Brennan and Schwartz used finite difference method for option pricing for the first time. Marchuk and Shaidurov first applied Richardson's correlation extrapolation technique to the finite difference method. The finite difference method can be well applied to the prices of European options and American options, but the utility of this extrapolation method depends entirely on the expansion of a single discrete parameter. When the dimension increases, the amount of calculation is extremely large, and this problem is also difficult to overcome.
3. Monte Carlo simulation method
The main idea of Monte Carlo method is to sample in randomly distributed sample space, find the average value of samples, and replace the whole expectation with the expectation of random sample space.
Boyle first proposed to use Monte Carlo simulation method to price options.
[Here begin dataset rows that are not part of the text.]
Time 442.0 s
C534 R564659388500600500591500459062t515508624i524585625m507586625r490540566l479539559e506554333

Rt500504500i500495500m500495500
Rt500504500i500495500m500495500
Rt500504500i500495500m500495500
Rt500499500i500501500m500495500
He further proposed the method of reducing variance to improve the simulation efficiency. According to the empirical analysis, Monte Carlo simulation method is very effective in demanding the value of European options. However, for American options, Monte Carlo simulation method can not directly solve the pricing problem because it needs repeated search. As for American options, Barraquand and Martineau separate the various states of the target asset price, get the probability of each path moving in each region, and use a method similar to grid analysis to solve it in reverse. Broadie, Glasserman and Jain put forward two estimation methods, and obtained two estimated values to estimate the trust region of options.